Sublimity is an experential truth. If I do not experience it, is only true for the author. Dick Cheney may experience the rise of the surveillance state as sublime, but I do not. If you want to argue that a landfill is more inspiring than a rose, I’ll leave you to it. I experience disgust - The rise of the surveillance state was an Op. A flooding of an epistemology that government is inherently good - It was calculated, cunning, and recursive. Post 9-11, we experienced the next version. An inflection point no doubt, but a fairly taught line cane be drawn between MK Ultra and where we are today.

Celebrating it as sublime, is like celebrating Holocaust because of all the swell movies that were made about it. My initial reaction remains unchanged - Eeeeeewwwww

We all experience woosh in the face of the sublime. I don’t think the authors are attributing “good” here to the emergent system they are discussing - rather I think discussions of aesthetic appreciation are akin to the enjoyment of reading lovecraftian horror - contemplating entities of uncontemplatable scope is pleasurable not due to their goodness or badness, but because our ability to brush up against the infinite fills us with the recognition of our nearly divine powers of comprehension - the transcendental nature of grasping the ungraspable if only for a moment.

Maybe i misread, but I didn’t think they were celebrating it in the sense you’re implying.
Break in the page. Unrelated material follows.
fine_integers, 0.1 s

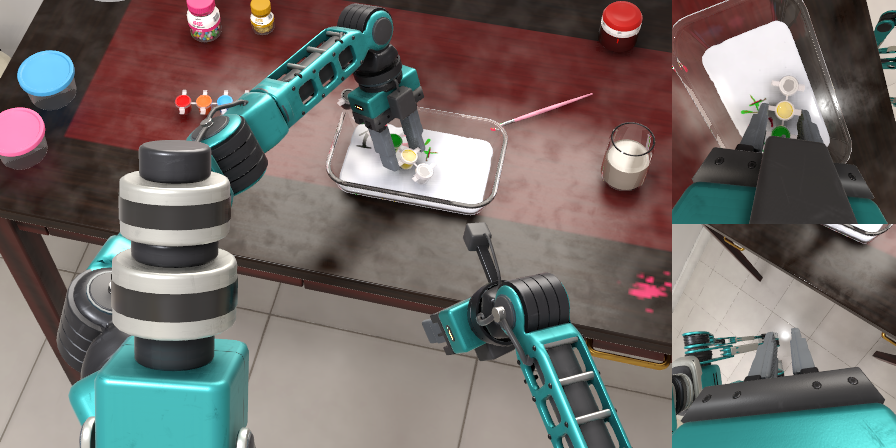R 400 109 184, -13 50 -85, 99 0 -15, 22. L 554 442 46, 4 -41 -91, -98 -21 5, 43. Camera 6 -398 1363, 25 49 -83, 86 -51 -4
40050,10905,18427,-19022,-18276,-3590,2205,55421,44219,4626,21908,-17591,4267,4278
Your commments about the holocaust did make me consider if it is in bad taste, but I think any tact toward greater understanding of the apparatus is ultimately beneficial - I don’t think this is pro-security state.

also was thinking about what you said about cancer - I am terrified of it and experience the same disgust you are talking about. It is too repulsive to me for me to be fascinated, but ultimately I think the scientists that could find a cure must experience a fascination - I don’t think disgust and furious anger allow for the kind of holistic critical thinking necessary to overcome these extremely complex problems.

all that said, sorry for saying “woosh” I hate that I fall into the trap of letting the culture and anonymity (irony noted) of the internet cause me to be less civil and make quicker assumptions than I would in other circumstances. Although I am not entirely against the slightly lower threshold for engaging in debate on the internet, I think it is freeing and hopefully helpful for quickly refining ones ideas… guess it’s a balance.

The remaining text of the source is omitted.